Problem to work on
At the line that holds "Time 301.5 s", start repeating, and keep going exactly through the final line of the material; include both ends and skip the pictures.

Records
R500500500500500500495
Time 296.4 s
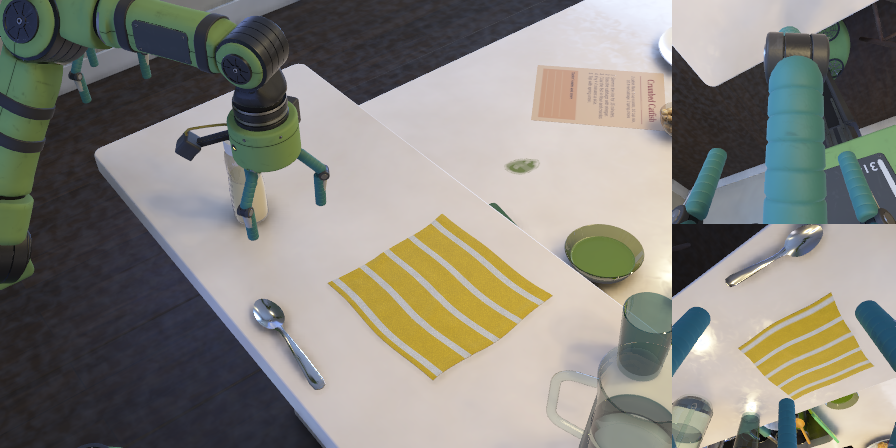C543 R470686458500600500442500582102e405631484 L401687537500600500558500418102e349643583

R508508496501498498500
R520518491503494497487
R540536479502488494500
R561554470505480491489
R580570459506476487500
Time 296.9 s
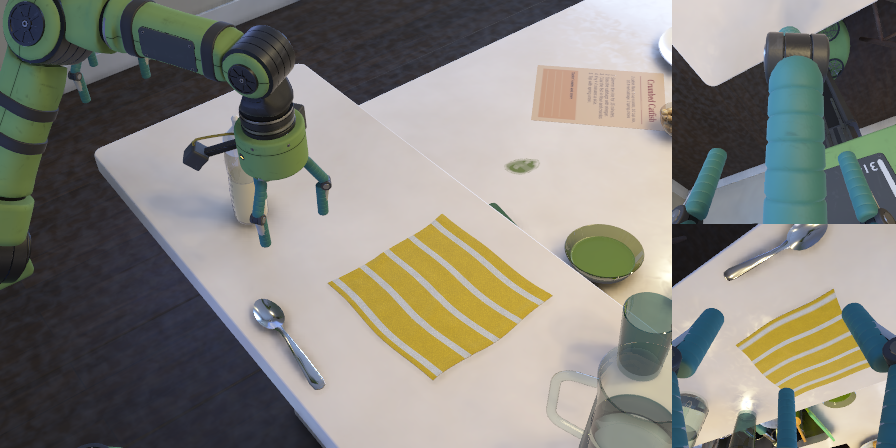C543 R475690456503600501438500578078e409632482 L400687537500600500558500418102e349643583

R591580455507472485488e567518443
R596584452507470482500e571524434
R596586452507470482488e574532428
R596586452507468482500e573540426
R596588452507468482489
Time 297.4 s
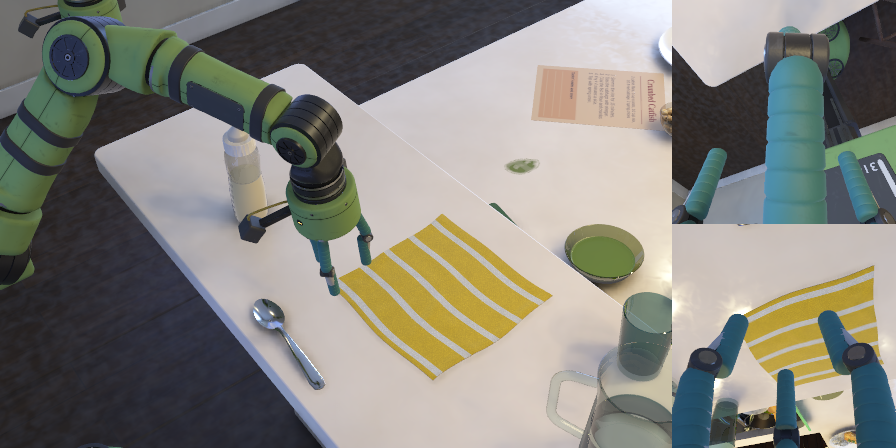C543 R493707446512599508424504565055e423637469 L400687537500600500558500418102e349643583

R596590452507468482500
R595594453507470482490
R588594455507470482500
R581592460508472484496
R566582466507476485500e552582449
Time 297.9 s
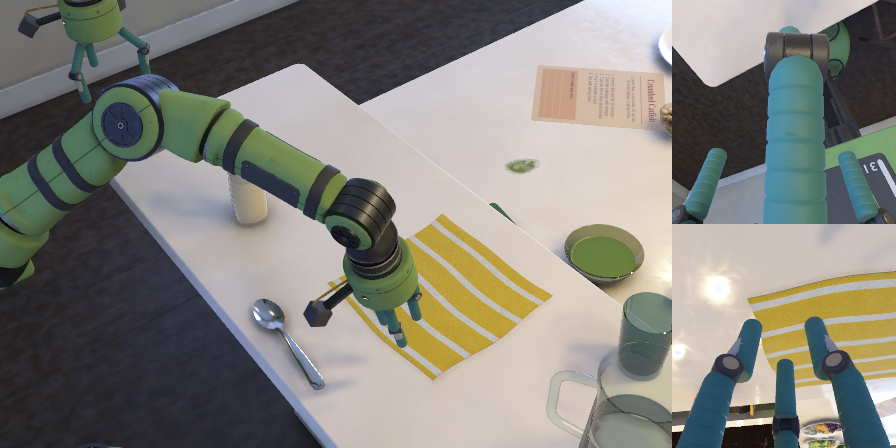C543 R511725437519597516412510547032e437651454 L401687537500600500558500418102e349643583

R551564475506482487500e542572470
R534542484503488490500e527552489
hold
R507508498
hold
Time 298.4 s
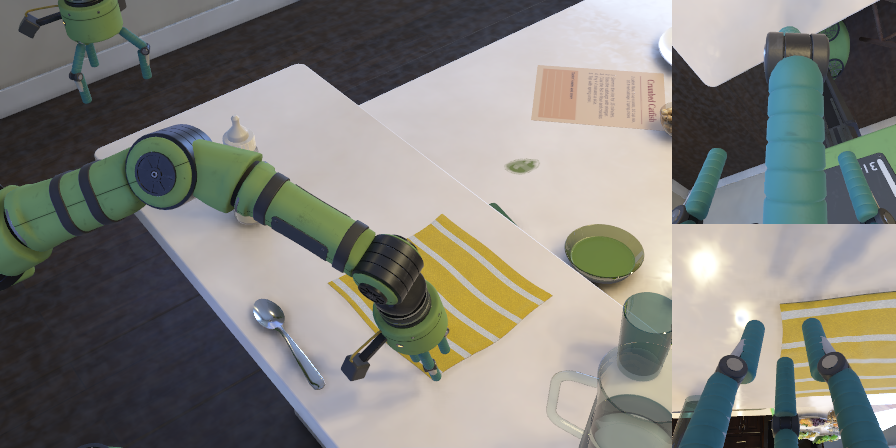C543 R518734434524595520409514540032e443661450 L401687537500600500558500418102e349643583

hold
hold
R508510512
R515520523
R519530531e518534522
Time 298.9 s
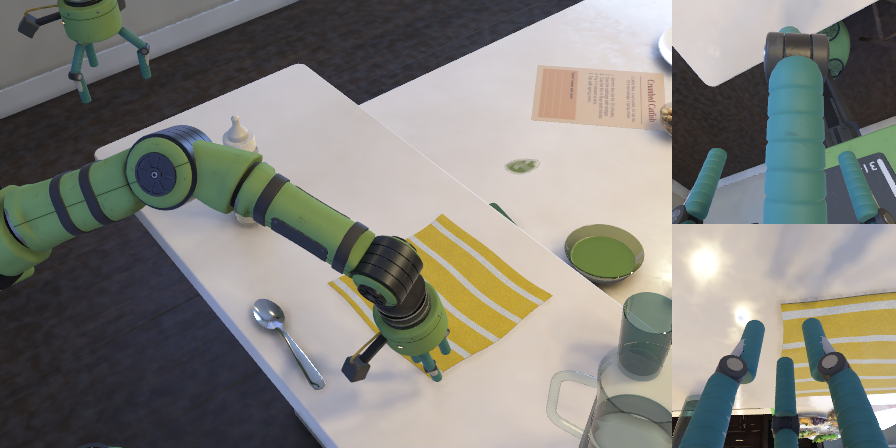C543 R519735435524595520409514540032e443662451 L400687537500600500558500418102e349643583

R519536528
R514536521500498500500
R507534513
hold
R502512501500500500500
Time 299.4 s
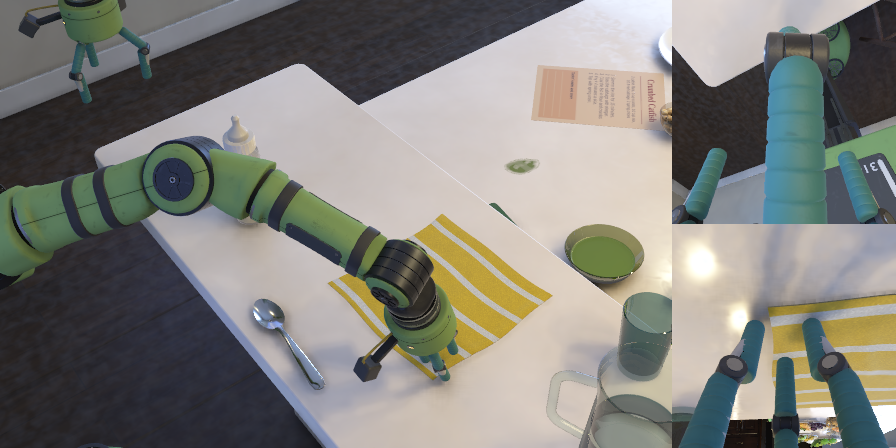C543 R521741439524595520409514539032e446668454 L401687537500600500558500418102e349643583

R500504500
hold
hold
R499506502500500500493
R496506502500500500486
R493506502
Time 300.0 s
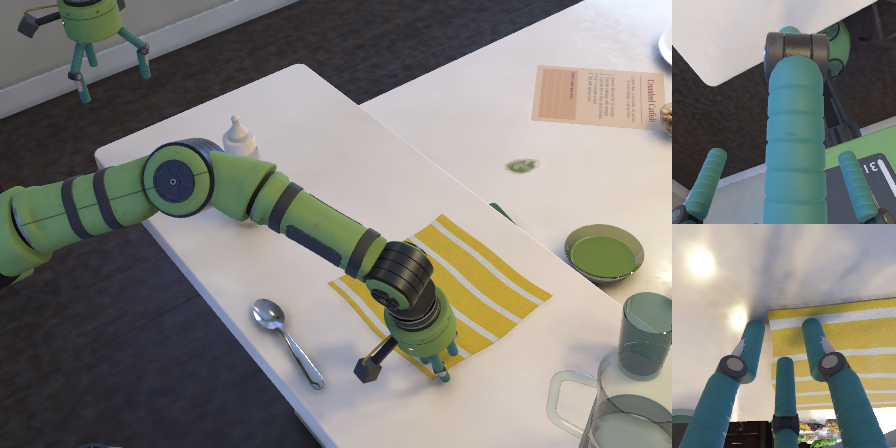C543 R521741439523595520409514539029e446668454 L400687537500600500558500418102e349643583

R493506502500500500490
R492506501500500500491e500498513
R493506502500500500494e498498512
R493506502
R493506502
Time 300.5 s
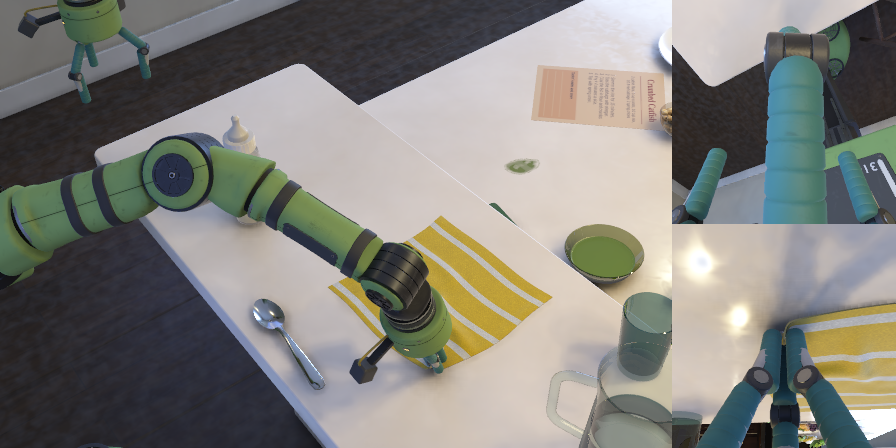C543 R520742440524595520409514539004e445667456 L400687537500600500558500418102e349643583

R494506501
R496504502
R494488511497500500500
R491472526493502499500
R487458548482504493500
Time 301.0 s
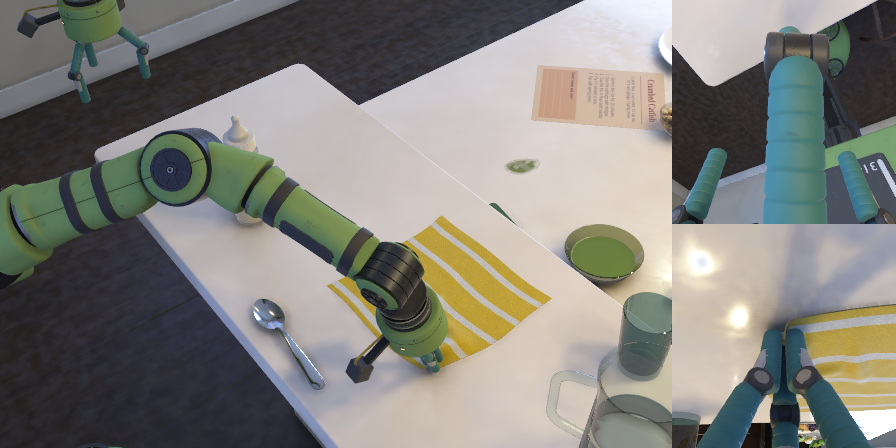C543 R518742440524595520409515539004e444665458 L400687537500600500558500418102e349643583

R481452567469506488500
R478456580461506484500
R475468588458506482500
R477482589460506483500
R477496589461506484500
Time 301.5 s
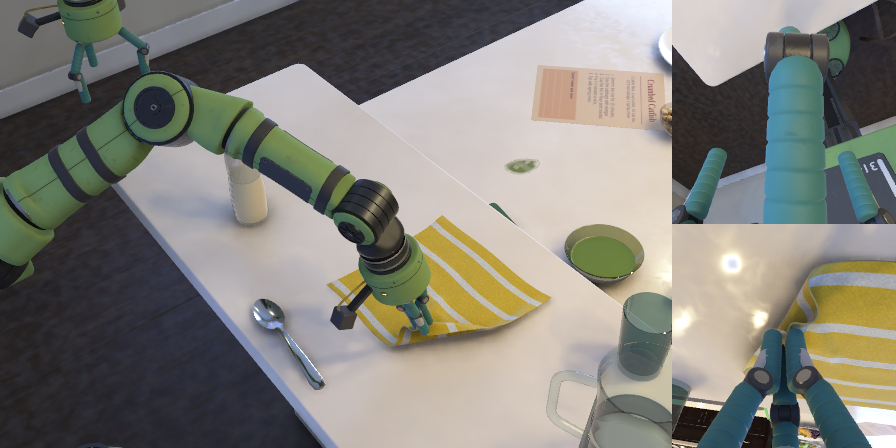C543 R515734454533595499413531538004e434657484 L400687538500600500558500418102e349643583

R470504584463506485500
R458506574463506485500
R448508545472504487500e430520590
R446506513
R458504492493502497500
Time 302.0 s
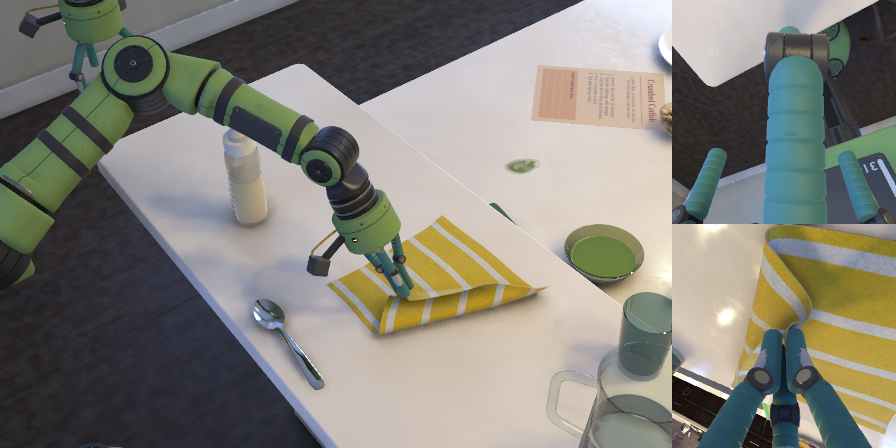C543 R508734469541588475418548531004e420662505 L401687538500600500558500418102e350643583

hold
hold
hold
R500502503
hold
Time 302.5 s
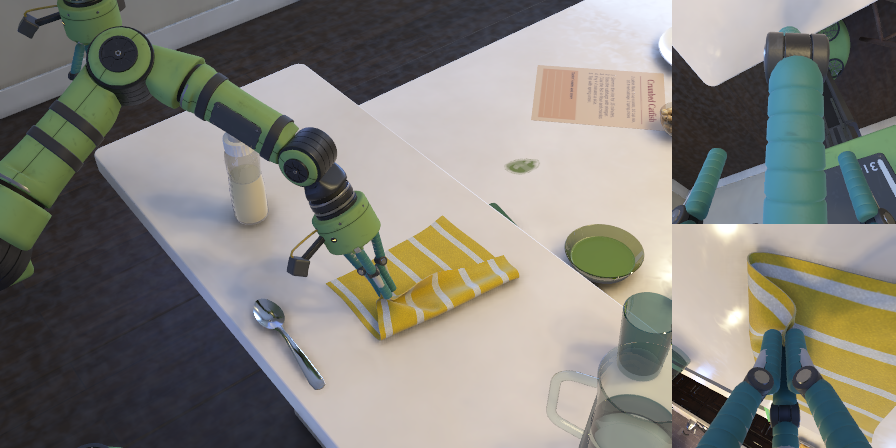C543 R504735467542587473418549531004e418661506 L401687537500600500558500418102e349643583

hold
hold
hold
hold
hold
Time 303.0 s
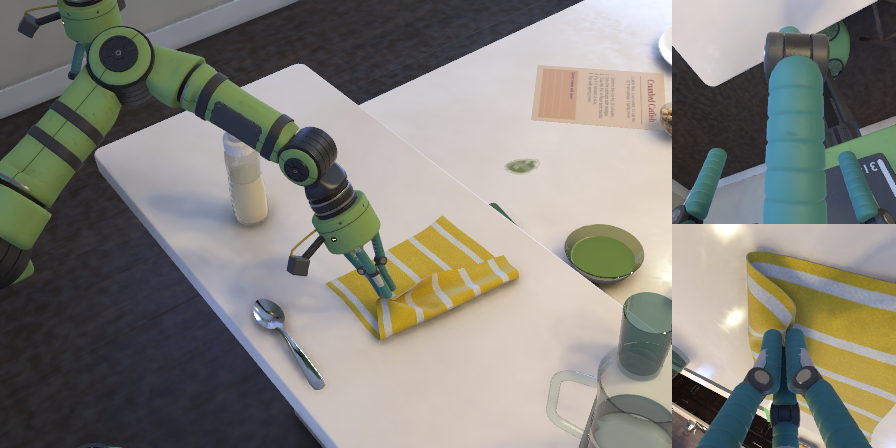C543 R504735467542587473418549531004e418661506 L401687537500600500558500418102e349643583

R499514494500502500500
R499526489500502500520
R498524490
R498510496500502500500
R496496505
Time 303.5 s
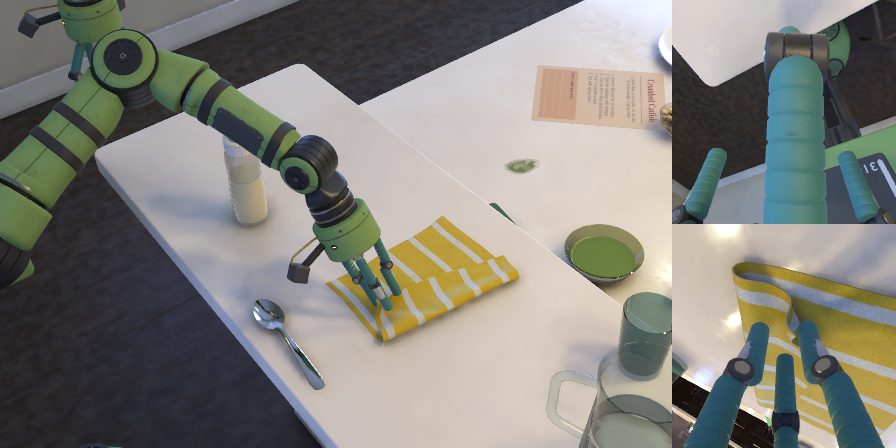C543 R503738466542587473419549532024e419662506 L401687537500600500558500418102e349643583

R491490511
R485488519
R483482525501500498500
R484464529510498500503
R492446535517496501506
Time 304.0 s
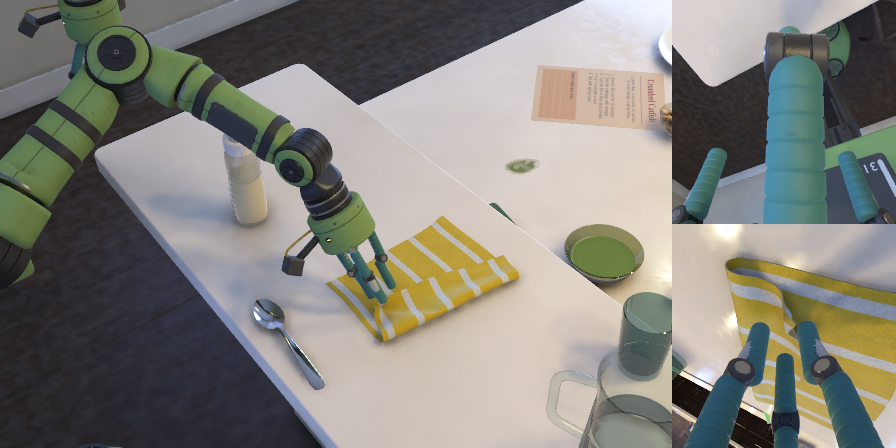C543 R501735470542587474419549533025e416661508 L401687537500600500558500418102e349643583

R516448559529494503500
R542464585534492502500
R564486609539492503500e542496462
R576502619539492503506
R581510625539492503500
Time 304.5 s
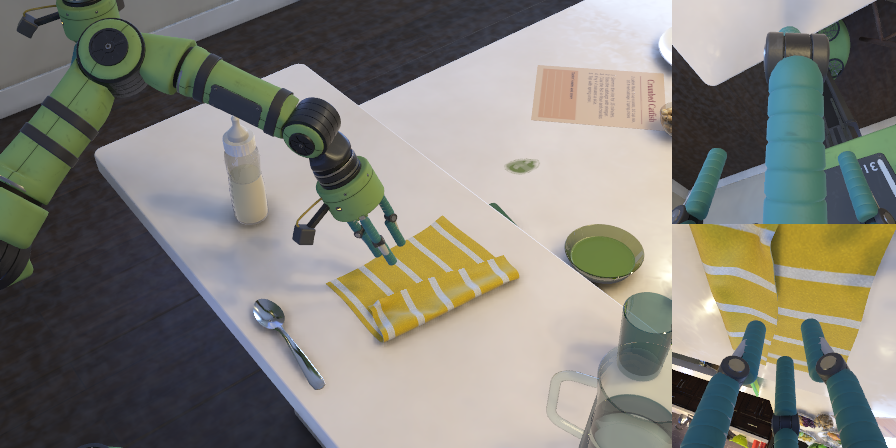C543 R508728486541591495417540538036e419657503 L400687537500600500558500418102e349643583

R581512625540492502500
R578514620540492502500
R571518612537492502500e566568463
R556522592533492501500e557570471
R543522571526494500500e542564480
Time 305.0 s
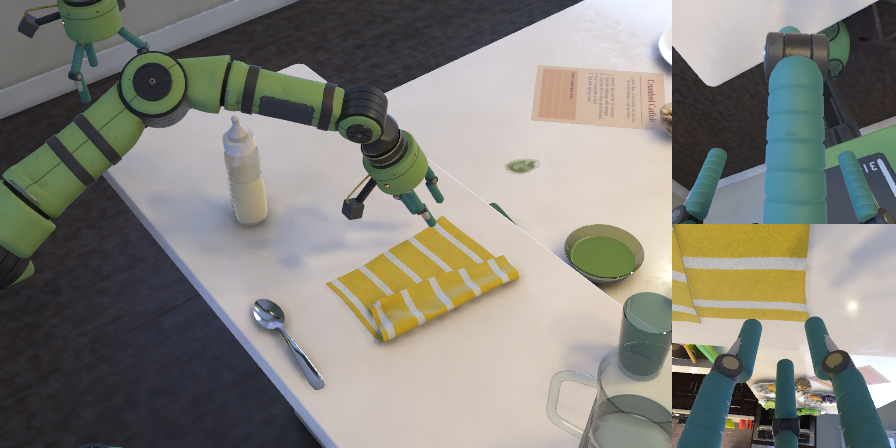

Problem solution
Time 301.5 s
C543 R515734454533595499413531538004e434657484 L400687538500600500558500418102e349643583

R470504584463506485500
R458506574463506485500
R448508545472504487500e430520590
R446506513
R458504492493502497500
Time 302.0 s
C543 R508734469541588475418548531004e420662505 L401687538500600500558500418102e350643583

hold
hold
hold
R500502503
hold
Time 302.5 s
C543 R504735467542587473418549531004e418661506 L401687537500600500558500418102e349643583

hold
hold
hold
hold
hold
Time 303.0 s
C543 R504735467542587473418549531004e418661506 L401687537500600500558500418102e349643583

R499514494500502500500
R499526489500502500520
R498524490
R498510496500502500500
R496496505
Time 303.5 s
C543 R503738466542587473419549532024e419662506 L401687537500600500558500418102e349643583

R491490511
R485488519
R483482525501500498500
R484464529510498500503
R492446535517496501506
Time 304.0 s
C543 R501735470542587474419549533025e416661508 L401687537500600500558500418102e349643583

R516448559529494503500
R542464585534492502500
R564486609539492503500e542496462
R576502619539492503506
R581510625539492503500
Time 304.5 s
C543 R508728486541591495417540538036e419657503 L400687537500600500558500418102e349643583

R581512625540492502500
R578514620540492502500
R571518612537492502500e566568463
R556522592533492501500e557570471
R543522571526494500500e542564480
Time 305.0 s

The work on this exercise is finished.